The capital of France is Paris.

Code

response, tokens = ct_int8_float16.generate(prompt, top_k=1, end_sequences=["\nUSER:", "\nASSISTANT:"])
timing = %timeit -q -o ct_int8_float16.generate(prompt, top_k=1, end_sequences=["\nUSER:", "\nASSISTANT:"])

print(f"generated {tokens:,} tokens in {timing.average:0.3f} s ± {timing.stdev*1000:0.3f} ms")
print(f"{tokens / timing.average:0.3f} tokens/second")

generated 7 tokens in 0.241 s ± 2.171 ms
29.004 tokens/second

Code

prompt = """
You are an expert story teller.
The stories you tell are long, complex and very engaging.
USER: Tell me a story about mice and rats.
STORYTELLER: Once upon a time there was a big family of mice that lived in a windmill. Next door to them was a family of rats.
""".strip()

Code

response, tokens = ct_int8_float16.generate(prompt, top_k=1, end_sequences=["\nUSER:", "\STORYTELLER:"])
timing = %timeit -q -o ct_int8_float16.generate(prompt, top_k=1, end_sequences=["\nUSER:", "\STORYTELLER:"])

print(f"generated {tokens:,} tokens in {timing.average:0.3f} s ± {timing.stdev*1000:0.3f} ms")
print(f"{tokens / timing.average:0.3f} tokens/second")

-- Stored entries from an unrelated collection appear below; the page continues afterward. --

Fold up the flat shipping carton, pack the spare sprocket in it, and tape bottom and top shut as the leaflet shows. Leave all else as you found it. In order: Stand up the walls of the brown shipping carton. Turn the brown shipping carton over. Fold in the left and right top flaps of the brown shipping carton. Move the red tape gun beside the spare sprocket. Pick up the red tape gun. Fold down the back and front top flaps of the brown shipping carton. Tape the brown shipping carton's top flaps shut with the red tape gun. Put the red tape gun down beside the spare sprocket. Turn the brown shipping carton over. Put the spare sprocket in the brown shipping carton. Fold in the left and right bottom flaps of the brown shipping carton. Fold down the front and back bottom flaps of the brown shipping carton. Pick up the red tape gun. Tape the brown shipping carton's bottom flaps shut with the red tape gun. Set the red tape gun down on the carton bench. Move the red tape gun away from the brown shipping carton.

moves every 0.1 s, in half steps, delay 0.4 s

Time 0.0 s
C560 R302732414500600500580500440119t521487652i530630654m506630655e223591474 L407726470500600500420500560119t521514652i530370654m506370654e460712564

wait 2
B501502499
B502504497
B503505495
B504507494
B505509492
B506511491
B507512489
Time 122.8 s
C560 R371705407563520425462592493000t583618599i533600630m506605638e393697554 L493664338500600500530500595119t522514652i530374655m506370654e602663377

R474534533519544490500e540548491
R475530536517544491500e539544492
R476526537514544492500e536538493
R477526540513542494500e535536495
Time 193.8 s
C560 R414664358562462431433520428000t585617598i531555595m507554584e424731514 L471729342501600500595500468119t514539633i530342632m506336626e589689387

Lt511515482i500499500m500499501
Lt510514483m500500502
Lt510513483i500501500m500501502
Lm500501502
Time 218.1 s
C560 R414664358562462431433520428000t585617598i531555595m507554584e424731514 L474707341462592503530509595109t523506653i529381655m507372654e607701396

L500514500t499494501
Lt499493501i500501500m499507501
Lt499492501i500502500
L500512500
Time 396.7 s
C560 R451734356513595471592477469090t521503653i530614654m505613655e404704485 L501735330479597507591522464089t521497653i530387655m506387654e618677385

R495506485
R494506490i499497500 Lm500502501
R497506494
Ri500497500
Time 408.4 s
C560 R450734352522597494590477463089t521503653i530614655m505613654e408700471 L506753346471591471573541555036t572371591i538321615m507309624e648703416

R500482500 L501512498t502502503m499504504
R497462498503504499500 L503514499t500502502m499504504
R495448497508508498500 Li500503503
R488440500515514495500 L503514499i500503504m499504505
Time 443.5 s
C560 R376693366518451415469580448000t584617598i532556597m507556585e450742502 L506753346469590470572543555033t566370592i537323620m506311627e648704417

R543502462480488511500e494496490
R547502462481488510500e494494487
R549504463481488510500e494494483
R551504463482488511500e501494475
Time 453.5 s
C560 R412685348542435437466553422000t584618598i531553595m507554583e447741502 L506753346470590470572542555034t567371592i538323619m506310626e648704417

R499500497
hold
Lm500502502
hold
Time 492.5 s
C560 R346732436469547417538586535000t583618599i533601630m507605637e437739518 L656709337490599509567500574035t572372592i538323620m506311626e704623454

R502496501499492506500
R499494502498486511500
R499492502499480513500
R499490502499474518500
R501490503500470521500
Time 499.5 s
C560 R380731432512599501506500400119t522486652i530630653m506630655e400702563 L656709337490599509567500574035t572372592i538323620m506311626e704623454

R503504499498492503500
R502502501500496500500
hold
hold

generated 512 tokens in 11.033 s ± 11.542 ms
46.404 tokens/second

Code

response, tokens = ct_int8_float16.generate(prompt, max_new_tokens=374, top_k=1, end_sequences=["\nUSER:", "\STORYTELLER:"])
timing = %timeit -q -o ct_int8_float16.generate(prompt, max_new_tokens=374, top_k=1, end_sequences=["\nUSER:", "\STORYTELLER:"])

print(f"generated {tokens:,} tokens in {timing.average:0.3f} s ± {timing.stdev*1000:0.3f} ms")
print(f"{tokens / timing.average:0.3f} tokens/second")

generated 374 tokens in 7.934 s ± 8.224 ms
47.141 tokens/second

Using an iterator and my crappy stopping code has cost around 7% performance. The stopping code could be improved slightly. Even with this the token generation speed remains higher than transformers.